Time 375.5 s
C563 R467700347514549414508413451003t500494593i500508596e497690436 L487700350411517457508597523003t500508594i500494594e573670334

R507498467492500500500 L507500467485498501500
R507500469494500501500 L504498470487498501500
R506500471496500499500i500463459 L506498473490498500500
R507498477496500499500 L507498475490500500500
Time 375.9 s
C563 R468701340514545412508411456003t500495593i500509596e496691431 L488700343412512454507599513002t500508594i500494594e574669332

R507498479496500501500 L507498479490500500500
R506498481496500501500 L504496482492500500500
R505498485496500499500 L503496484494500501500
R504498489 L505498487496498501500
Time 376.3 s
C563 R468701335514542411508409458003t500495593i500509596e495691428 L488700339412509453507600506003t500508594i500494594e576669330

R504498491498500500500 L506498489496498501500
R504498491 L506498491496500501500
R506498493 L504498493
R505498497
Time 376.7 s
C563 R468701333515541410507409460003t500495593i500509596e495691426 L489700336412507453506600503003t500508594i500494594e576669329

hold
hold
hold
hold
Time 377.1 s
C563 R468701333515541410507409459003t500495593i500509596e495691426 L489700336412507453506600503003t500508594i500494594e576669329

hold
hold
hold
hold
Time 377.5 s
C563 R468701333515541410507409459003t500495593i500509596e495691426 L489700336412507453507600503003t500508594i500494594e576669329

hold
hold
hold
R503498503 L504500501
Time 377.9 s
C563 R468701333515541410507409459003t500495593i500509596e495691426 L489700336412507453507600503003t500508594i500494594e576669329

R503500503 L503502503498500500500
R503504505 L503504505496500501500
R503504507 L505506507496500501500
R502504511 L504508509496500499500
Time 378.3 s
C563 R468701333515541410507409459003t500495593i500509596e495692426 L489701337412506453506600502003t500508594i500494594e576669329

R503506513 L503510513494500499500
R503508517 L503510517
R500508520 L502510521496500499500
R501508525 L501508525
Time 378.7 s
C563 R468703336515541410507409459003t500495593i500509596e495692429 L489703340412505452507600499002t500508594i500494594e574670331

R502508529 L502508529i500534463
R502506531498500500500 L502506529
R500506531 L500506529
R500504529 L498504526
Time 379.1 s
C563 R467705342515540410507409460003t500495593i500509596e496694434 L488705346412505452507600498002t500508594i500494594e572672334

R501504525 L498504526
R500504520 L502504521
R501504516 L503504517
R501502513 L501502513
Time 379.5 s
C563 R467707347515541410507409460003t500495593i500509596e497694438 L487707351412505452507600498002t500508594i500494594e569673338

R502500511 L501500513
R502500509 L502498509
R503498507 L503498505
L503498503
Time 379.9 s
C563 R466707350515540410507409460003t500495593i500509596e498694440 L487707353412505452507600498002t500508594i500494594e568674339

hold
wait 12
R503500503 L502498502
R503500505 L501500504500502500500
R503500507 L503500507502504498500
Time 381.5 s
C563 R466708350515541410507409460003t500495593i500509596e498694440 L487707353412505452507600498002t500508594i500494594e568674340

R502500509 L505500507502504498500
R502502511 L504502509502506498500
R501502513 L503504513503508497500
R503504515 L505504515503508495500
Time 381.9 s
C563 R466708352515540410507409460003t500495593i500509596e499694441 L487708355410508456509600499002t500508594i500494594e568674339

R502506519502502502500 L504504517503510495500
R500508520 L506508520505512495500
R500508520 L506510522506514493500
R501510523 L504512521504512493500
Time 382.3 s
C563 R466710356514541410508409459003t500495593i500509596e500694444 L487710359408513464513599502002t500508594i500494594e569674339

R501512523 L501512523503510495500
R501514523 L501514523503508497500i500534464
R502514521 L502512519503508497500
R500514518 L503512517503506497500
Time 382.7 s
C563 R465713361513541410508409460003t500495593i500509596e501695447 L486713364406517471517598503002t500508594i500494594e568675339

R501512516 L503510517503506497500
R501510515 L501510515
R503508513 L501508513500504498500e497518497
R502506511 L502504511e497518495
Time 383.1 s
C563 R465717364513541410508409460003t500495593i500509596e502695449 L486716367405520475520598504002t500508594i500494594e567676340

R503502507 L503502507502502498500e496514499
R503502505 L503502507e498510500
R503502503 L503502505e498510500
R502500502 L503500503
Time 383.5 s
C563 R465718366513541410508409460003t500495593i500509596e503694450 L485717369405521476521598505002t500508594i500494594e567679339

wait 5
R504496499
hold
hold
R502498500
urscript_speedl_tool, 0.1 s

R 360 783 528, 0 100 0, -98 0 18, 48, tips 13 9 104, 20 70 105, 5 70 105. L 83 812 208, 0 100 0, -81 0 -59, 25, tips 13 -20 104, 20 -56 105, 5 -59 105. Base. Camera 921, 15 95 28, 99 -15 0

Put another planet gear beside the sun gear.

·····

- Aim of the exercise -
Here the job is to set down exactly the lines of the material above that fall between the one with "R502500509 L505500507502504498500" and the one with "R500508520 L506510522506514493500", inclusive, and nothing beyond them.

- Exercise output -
R502500509 L505500507502504498500
R502502511 L504502509502506498500
R501502513 L503504513503508497500
R503504515 L505504515503508495500
Time 381.9 s
C563 R466708352515540410507409460003t500495593i500509596e499694441 L487708355410508456509600499002t500508594i500494594e568674339

R502506519502502502500 L504504517503510495500
R500508520 L506508520505512495500
R500508520 L506510522506514493500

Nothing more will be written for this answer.